Por un solo instante, Paula se sintió como si la hubiera alcanzado un rayo. Una recuperación. Había oído de algunos que trabajaban en ese campo, la mayoría a favor de las compañías aseguradoras. Pero no muchos, y no durante demasiado tiempo.


—Como usted ha dicho —intervino Pedro, su voz sacó a Paula de sus pensamientos—, Pau es asesora de seguridad. Ni está, ni ha estado nunca involucrada en ningún robo. Bajo ningún concepto...


—¿De cuánta información dispone sobre el robo? —le interrumpió, la voz le temblaba ligeramente debido a la expectación que le era imposible ocultar. ¡Dios santo! Se sentía como si acabara de aceptar llevar a acabo un complicado golpe: los mismos escalofríos, la misma intensa y potente descarga de adrenalina.

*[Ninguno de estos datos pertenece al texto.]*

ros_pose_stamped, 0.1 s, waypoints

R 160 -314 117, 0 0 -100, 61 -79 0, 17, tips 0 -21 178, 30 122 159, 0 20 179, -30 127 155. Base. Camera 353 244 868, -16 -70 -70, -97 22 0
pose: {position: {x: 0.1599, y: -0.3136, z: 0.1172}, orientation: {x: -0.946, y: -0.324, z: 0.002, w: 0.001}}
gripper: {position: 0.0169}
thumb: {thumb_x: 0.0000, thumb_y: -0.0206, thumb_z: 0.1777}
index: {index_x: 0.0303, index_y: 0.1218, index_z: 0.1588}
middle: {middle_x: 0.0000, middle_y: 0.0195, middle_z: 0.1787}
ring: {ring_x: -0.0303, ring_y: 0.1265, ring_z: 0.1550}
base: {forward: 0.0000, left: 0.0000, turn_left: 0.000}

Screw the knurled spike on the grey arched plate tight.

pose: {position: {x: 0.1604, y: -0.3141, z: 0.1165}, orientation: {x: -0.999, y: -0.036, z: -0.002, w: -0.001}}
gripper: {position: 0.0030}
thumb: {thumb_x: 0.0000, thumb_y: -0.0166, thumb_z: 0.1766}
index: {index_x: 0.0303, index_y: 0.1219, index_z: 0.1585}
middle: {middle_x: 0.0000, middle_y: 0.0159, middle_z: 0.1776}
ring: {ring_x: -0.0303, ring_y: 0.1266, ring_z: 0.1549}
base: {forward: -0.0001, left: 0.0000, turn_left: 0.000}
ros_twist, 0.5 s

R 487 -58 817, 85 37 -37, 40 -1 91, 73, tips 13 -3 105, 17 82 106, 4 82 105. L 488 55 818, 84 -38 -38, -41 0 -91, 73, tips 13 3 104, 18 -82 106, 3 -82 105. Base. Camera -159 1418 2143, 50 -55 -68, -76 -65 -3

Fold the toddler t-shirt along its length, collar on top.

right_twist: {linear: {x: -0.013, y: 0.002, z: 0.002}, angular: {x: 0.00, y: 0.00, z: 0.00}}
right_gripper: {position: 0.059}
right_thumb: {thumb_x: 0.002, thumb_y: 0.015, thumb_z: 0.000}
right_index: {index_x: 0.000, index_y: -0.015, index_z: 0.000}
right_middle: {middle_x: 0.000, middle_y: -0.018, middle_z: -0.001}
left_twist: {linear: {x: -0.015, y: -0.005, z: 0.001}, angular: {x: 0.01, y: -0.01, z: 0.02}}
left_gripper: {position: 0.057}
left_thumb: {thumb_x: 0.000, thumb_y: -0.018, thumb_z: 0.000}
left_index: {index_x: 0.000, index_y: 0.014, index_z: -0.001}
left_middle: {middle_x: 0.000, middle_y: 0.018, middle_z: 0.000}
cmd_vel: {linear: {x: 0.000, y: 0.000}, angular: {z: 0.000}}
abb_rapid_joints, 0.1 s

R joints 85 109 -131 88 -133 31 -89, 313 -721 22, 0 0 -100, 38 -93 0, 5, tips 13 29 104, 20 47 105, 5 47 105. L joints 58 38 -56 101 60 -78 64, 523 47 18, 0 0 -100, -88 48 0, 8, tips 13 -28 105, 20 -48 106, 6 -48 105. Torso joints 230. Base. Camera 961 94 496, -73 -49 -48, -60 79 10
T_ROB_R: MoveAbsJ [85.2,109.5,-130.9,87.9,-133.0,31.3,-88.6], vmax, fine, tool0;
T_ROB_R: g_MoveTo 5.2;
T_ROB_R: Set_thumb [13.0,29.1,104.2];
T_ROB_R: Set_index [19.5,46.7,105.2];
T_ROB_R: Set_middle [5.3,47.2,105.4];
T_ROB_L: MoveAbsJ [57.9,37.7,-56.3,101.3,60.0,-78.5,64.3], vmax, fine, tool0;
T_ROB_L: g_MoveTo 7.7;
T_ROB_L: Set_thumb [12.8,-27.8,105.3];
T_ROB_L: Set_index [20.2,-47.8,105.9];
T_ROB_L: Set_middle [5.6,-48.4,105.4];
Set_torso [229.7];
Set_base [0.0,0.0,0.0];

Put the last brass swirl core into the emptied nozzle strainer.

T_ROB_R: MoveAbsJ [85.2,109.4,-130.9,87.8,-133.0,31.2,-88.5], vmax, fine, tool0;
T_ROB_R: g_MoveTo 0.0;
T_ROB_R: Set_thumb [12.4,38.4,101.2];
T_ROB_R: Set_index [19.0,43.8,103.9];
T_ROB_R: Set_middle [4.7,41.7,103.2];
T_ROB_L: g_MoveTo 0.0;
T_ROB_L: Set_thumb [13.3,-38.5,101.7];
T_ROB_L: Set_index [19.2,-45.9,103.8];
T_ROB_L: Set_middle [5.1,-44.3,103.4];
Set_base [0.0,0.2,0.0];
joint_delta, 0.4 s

—Tengo un informe de cinco centímetros de grosor que puedo enviarle por mensajero si está interesada. El museo estaría dispuesto a pagar ochenta mil dólares por recuperar la pintura. —La mirada de Viscanti se desvió hacia Pedro—. No estoy insinuando nada, señor Alfonso. Tan sólo se trata de averiguar si la señorita Chaves podría estar interesada en ayudar o no al museo.


—Me interesa.


—Paul...


—Sería estupendo que pudiera hacerme llegar hoy ése informe —prosiguió, levantándose. También se estaba elevando la temperatura de Pedro; no tenía ni que mirarle para saberlo. De modo que debía librarse de estos tipos antes de que él lo fastidiara.


—Lo tendrá está misma tarde.


Los tres hombres se pusieron en pie y Pau les acompañó hasta la puerta.

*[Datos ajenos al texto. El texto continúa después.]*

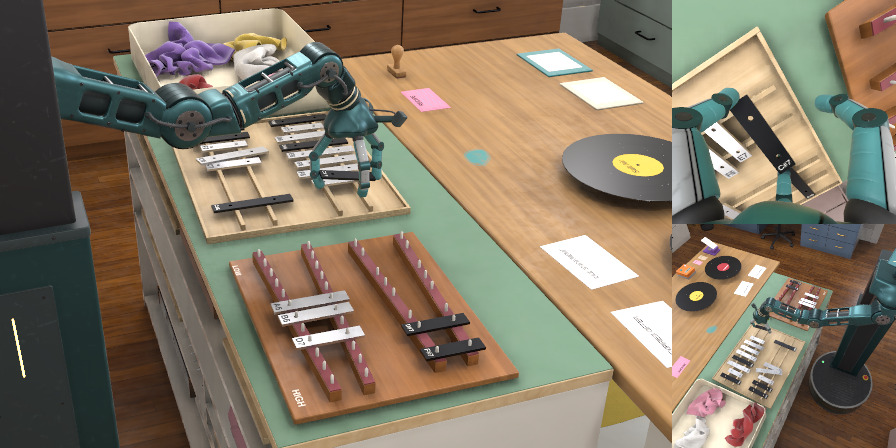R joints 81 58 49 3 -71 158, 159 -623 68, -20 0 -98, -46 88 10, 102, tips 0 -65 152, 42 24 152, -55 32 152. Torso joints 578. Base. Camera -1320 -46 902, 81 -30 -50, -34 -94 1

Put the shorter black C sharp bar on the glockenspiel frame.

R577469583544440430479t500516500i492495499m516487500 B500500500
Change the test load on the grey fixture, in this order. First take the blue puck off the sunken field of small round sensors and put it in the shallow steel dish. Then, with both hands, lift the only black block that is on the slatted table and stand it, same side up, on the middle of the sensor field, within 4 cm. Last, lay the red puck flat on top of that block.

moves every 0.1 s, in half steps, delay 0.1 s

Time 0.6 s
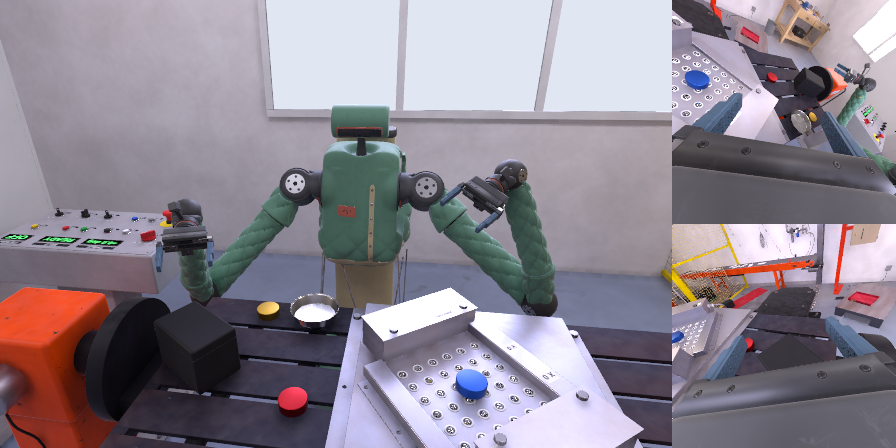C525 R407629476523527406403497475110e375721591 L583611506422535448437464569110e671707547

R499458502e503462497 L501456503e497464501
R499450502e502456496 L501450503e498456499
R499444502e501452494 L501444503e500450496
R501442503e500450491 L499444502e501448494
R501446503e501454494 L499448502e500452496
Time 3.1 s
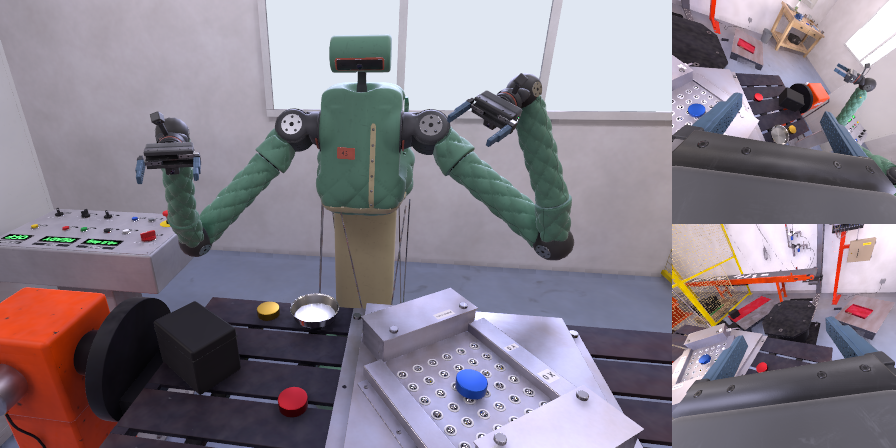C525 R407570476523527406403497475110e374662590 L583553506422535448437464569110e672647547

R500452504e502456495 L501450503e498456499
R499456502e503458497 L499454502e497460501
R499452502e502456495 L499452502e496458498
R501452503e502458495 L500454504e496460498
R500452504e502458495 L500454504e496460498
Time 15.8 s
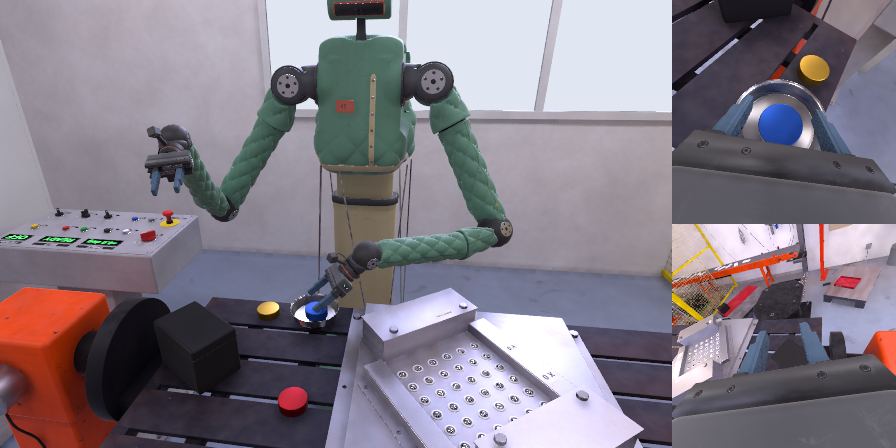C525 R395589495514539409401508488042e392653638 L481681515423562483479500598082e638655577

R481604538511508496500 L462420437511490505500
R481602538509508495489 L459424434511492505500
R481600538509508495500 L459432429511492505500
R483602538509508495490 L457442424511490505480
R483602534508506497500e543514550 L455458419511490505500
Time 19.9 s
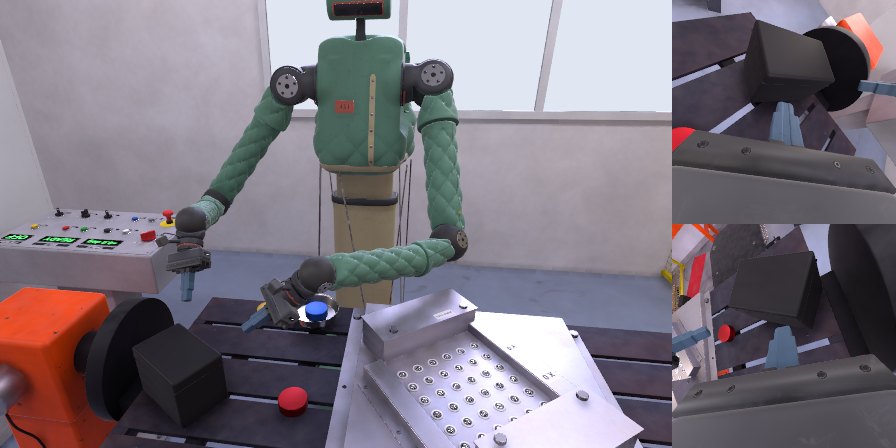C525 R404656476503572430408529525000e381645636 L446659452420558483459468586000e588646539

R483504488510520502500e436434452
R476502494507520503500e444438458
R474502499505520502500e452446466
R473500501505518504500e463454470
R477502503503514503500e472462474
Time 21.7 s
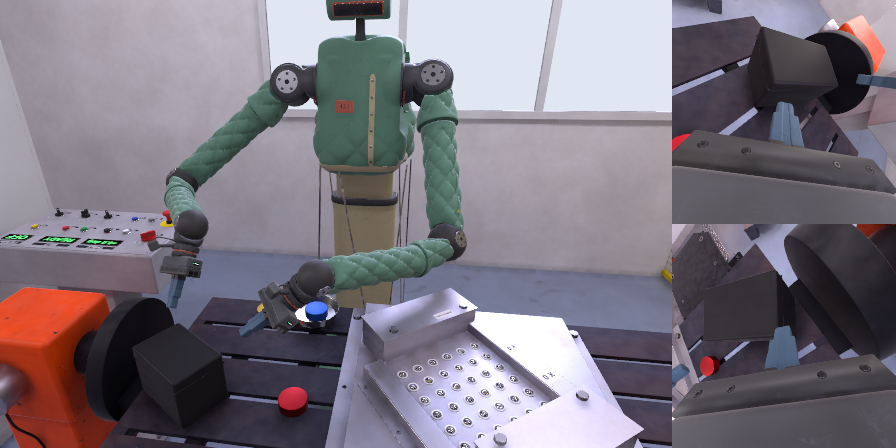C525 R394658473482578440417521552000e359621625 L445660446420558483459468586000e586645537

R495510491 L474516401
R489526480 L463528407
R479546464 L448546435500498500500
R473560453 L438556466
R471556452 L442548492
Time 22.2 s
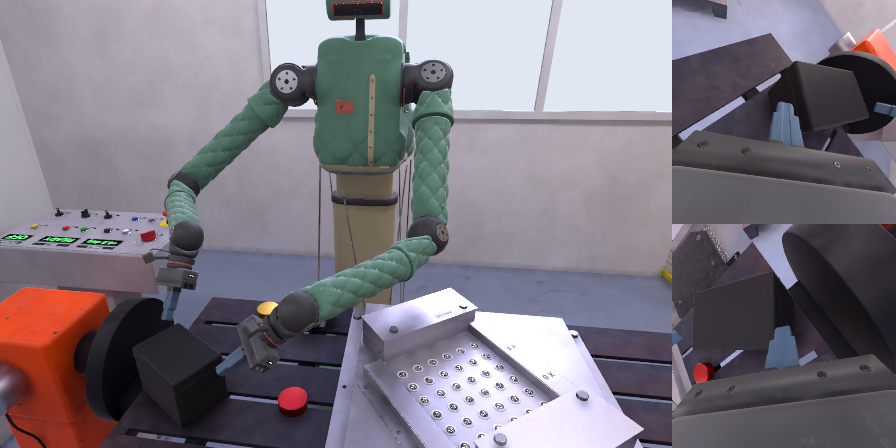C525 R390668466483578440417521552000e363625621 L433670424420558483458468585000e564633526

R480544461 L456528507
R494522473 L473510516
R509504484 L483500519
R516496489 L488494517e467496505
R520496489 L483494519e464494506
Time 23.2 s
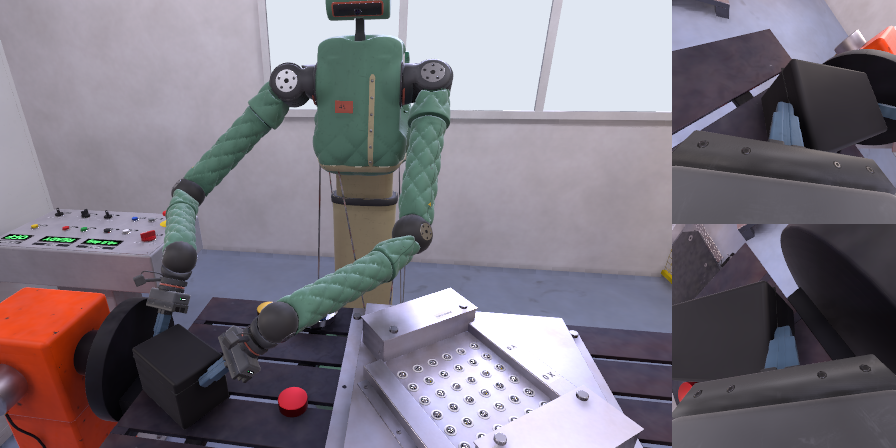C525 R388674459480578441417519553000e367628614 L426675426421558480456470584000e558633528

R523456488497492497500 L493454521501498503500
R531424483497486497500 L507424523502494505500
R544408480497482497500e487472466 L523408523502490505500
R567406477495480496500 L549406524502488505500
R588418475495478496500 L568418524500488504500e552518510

—Ha sido un placer conocerle, señor Viscanti. Le avisaré de mi decisión.


—Gracias.


Cerró la puerta después de que ellos salieran, a continuación regresó y tomó asiento en el sofá. Recuperar un cuadro. ¡La releche!


—Paula.


Pedro se apoyó en el quicio de la puerta, su oscura mirada azul se cruzó con la de ella.


—¿Qué?


—No me gusta.


Paula tomó aire pausadamente.


—¿Concretamente, qué es lo que no te gusta?

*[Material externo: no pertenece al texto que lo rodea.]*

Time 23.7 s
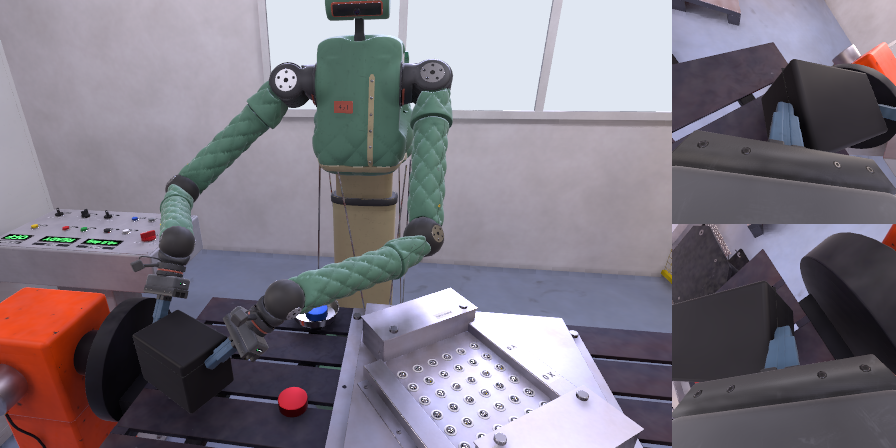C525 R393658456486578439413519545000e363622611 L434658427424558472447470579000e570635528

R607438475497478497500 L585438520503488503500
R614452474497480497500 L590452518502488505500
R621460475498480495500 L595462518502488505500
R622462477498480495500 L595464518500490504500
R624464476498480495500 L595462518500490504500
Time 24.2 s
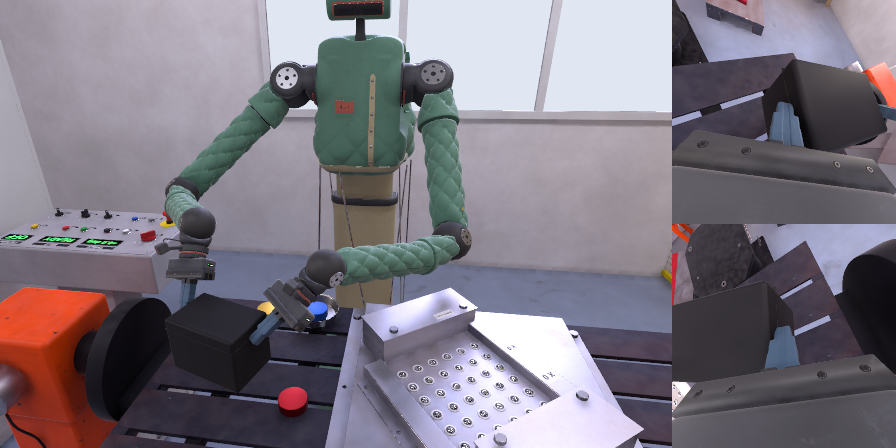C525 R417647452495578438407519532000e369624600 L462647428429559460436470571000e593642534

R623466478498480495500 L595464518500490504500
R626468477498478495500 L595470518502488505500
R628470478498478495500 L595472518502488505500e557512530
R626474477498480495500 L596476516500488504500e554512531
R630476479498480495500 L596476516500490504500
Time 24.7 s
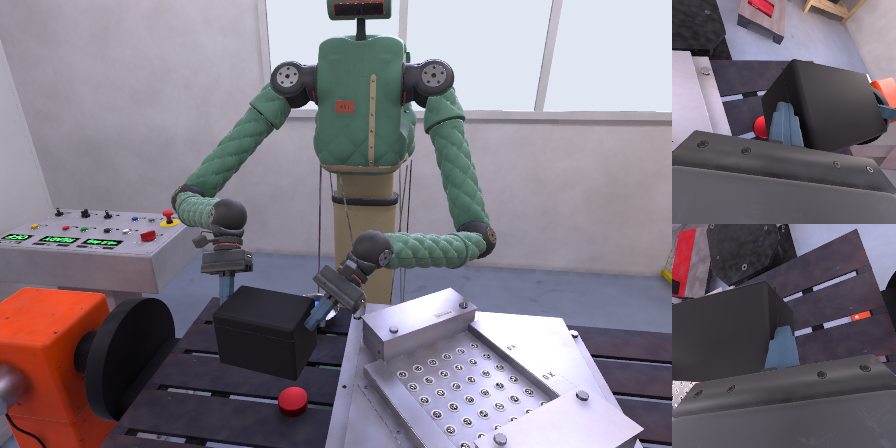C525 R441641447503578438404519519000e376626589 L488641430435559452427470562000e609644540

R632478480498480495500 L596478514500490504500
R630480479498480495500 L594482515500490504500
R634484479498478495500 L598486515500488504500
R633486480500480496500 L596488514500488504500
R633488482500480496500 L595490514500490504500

—Que hagas este trabajo para Viscanti.


Y así de simple, él quería aguarle la fiesta. Aquél era el primer trabajo guay que había encontrado dentro de la legalidad, y Pedro había decidido que no le gustaba al cabo de tan sólo cinco minutos. Levantándose, se acercó hasta él.


—Pues es una lástima que no dependa de ti, porque...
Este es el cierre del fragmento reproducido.